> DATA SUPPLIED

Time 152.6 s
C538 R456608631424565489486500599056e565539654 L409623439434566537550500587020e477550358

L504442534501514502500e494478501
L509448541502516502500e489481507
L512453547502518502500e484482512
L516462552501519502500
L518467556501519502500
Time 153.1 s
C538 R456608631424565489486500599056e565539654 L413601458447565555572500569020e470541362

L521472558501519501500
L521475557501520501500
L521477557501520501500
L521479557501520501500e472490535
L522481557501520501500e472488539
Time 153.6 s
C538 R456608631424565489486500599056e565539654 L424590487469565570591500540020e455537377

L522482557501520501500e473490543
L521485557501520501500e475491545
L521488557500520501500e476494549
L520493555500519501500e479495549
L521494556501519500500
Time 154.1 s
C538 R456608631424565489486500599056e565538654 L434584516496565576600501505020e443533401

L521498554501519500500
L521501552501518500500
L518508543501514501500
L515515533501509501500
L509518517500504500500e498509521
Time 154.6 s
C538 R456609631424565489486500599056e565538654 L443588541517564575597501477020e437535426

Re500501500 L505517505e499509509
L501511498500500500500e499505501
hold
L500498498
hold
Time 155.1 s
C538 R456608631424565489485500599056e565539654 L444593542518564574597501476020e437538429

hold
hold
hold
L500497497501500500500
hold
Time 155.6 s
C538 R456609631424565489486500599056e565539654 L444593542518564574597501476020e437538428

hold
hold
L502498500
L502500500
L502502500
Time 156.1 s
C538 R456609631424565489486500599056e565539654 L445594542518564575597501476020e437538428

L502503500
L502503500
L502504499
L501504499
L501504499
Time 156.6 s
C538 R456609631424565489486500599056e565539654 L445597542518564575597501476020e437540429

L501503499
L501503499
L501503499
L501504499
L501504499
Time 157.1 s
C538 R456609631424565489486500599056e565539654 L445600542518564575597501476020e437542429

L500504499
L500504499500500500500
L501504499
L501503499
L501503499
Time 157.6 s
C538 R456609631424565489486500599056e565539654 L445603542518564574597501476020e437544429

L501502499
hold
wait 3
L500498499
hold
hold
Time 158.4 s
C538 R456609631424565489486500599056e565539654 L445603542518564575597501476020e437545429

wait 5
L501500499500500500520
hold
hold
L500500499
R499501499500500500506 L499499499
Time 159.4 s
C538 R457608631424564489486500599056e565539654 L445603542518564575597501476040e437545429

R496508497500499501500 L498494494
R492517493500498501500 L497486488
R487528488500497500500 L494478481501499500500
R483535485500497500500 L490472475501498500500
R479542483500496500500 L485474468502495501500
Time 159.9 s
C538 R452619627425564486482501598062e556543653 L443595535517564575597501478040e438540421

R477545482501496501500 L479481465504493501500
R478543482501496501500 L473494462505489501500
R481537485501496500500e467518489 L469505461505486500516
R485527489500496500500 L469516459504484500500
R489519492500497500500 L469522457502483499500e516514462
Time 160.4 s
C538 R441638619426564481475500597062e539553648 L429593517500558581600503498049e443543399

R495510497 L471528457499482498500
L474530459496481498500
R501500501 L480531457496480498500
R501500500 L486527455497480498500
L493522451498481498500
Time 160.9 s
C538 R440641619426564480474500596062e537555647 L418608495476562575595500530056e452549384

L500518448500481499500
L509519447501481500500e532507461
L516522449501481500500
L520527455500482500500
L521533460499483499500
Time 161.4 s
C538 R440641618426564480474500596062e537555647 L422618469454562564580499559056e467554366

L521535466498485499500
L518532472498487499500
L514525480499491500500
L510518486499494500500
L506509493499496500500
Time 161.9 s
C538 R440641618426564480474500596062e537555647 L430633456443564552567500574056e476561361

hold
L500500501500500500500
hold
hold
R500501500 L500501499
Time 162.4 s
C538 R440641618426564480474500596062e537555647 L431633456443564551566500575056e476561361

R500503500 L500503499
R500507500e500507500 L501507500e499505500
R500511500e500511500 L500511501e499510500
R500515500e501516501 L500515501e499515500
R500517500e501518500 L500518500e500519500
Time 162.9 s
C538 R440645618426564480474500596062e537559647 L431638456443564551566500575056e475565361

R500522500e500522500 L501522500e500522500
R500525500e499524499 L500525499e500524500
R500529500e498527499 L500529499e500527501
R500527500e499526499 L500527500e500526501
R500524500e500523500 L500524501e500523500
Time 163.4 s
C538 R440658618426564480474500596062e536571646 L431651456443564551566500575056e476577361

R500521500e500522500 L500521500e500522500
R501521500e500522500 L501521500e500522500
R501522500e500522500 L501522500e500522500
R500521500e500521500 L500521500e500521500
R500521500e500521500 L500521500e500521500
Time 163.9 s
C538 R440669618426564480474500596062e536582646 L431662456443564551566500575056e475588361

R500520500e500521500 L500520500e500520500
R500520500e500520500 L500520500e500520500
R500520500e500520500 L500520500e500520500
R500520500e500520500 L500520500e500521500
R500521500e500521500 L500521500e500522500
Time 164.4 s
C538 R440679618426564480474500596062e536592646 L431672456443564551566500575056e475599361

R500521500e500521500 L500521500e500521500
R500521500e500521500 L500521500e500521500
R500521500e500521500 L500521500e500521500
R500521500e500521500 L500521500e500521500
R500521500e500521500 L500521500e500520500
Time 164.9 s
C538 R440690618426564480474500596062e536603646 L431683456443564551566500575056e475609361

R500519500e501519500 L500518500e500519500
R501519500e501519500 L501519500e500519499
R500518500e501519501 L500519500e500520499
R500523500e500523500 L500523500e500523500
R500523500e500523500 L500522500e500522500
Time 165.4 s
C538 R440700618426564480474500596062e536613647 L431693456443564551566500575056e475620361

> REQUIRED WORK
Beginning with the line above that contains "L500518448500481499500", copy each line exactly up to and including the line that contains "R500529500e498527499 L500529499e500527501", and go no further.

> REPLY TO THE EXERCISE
L500518448500481499500
L509519447501481500500e532507461
L516522449501481500500
L520527455500482500500
L521533460499483499500
Time 161.4 s
C538 R440641618426564480474500596062e537555647 L422618469454562564580499559056e467554366

L521535466498485499500
L518532472498487499500
L514525480499491500500
L510518486499494500500
L506509493499496500500
Time 161.9 s
C538 R440641618426564480474500596062e537555647 L430633456443564552567500574056e476561361

hold
L500500501500500500500
hold
hold
R500501500 L500501499
Time 162.4 s
C538 R440641618426564480474500596062e537555647 L431633456443564551566500575056e476561361

R500503500 L500503499
R500507500e500507500 L501507500e499505500
R500511500e500511500 L500511501e499510500
R500515500e501516501 L500515501e499515500
R500517500e501518500 L500518500e500519500
Time 162.9 s
C538 R440645618426564480474500596062e537559647 L431638456443564551566500575056e475565361

R500522500e500522500 L501522500e500522500
R500525500e499524499 L500525499e500524500
R500529500e498527499 L500529499e500527501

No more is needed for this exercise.